Trend Micro Spots Chinese Hackers Targeting Transportation Sector
Since the middle of 2020, a Chinese state-sponsored threat actor called ‘Tropic Trooper’ has been targeting transportation organizations and government entities related to transportation sector, Trend Micro reports.
Also known as Earth Centaur and KeyBoy, the advanced persistent threat (APT) has been around since 2011, conducting espionage campaigns against organizations in government, healthcare, high-tech, and transportation sectors in Hong Kong, the Philippines, and Taiwan.
As part of the attacks conducted over the past year and a half, Trend Micro warned that the group attempted to access flight schedules, financial plans, and other internal documents at the target organizations, as well as any personal information available on the compromised hosts, including search histories.
Trend Micro’s monitoring of the group revealed red teamwork proficiency, as the adversary can easily bypass security settings, prevent its activities from becoming obstructive, and employ reverse proxies that are used to bypass network security systems.
The APT has also been observed using open-source frameworks, which allows it to easily come up with new backdoor variants, and likely employs the same tactics in attacks on other industries as well, the Trend Micro researchers explained.
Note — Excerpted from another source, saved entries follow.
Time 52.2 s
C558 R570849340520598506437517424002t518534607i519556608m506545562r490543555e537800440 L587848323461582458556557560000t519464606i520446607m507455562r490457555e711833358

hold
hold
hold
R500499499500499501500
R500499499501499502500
Tropic Trooper uses a multi-stage infection process, in which Internet Information Services (IIS) and Microsoft Exchange vulnerabilities (including ProxyLogon) are exploited for intrusion. Next, the attackers install web shells and deploy the Nerapack .NET loader and the Quasar RAT as the first stage malware.
Different types of second-stage backdoors, including ChiserClient and SmileSvr, are deployed, based on the victim. The attackers then begin Active Directory (AD) discovery, leverage Server Message Block (SMB) to spread across the network, and attempt to harvest login credentials.
“We found that the threat group developed multiple backdoors capable of communication via common network protocols. We think this indicates that it has the capability to bypass network security systems by using these common protocols to transfer data. We also found that the group tries to launch various backdoors per victim,” Trend Micro said.
Based on commands received from the command and control (C&C) server, the employed backdoors can download files, write/read files, open command shells for command execution, upload files, list directories and files, and more. Based on the victim, backdoors that support different protocols are used.
“These threat actors are notably sophisticated and well-equipped. Looking deeper into the new methods the group uses, we found that it has an arsenal of tools capable of assessing and then compromising its targets while remaining under the radar,” Trend Micro added.